Лес вокруг нас стих. Там, где когда-то разносился треск сухих листьев или едва слышный звук шагов, теперь не осталось ничего, даже шёпота ветра. Моё сердце в смятении, но желудок словно чистый лёд. Думаю, лес показывает мне, как же я глупа, что позабыла свой страх перед чащобой, место которому уступил страх перед Охотниками.
– Волчица, – шепчет Пехти. Его голова откидывается назад, мне на плечо.
– Не надо, – цежу я. – Не говори.
– Знаешь, что с тобой сделают? – настойчиво уточняет Пехти. Его глаз я не вижу, только затылок и кожу на подбородке – всё мраморно-серое, словно лишайник на бревне. – Когда доберёшься до столицы. Король… этот король-безбожник… Нет, не он. Его сын.
Распрямляюсь, силясь сбросить его с себя.
– Ты имеешь в виду принца?
У короля куча бастардов и только один законный сын. Мы зовём его Чёрным Принцем – эпитет, больше похожий на элизию, миг тишины между вдохами. Мы в Кехси знаем о нём так мало – только что он отпрыск давно умершей ненавидимой в Ригорзаге королевы-иноземки. Небольшое упоминание в народной песне, которую мы называем «Песнью Пяти Королей».
– Нет, не принц, – бормочет Пехти. Побелевшая от холода борода завивается. – Его другой сын. Истинный сын. Нандор.
Втягиваю голову в плечи. Вот уже второй раз я слышу это имя. Помню тень, покрывшую лицо капитана, когда Пехти упомянул Нандора ранее. Бросаю на него взгляд.

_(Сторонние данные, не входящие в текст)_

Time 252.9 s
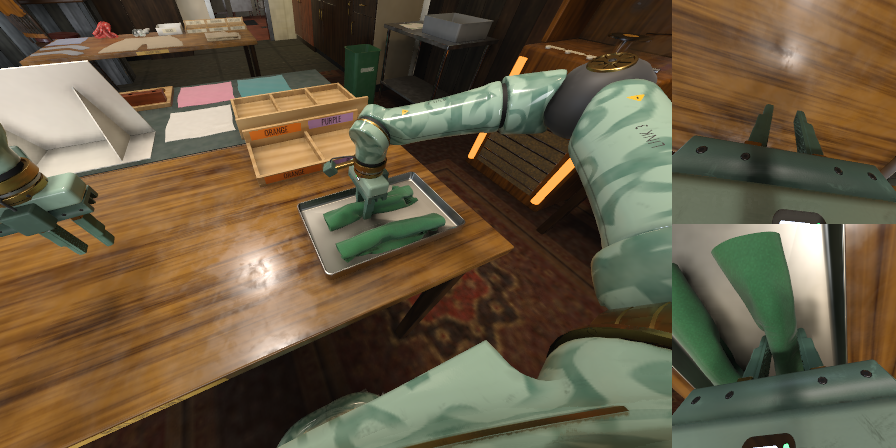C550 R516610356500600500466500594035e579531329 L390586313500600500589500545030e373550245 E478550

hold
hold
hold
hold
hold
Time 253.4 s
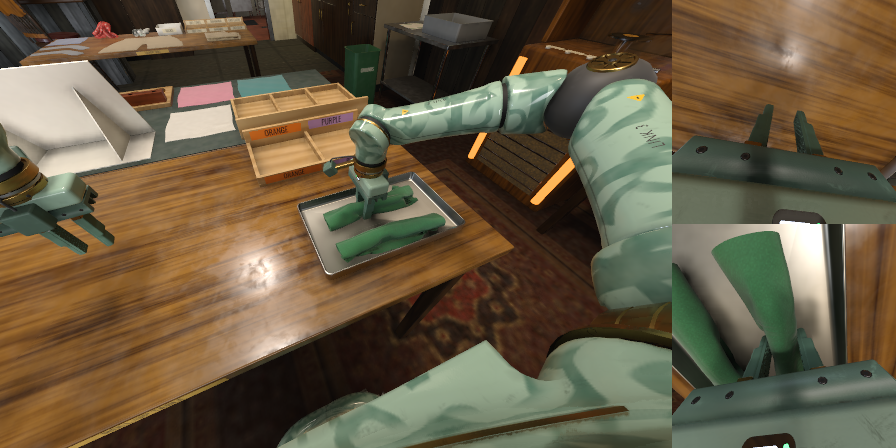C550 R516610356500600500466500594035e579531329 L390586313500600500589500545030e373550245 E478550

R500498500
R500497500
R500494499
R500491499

Его конь идёт в нескольких шагах впереди, окутанный туманом, – просто чёрное пятно в серой мгле.
– Нандор, – повторяю я, и мою кожу покалывает. – Что же он собирается со мной сделать?
Рот Пехти беззвучно открывается и закрывается, словно у карпа, выброшенного на берег реки. Он наклоняется через бок коня, и его рвёт; кровь и желчь забрызгивают дорогу.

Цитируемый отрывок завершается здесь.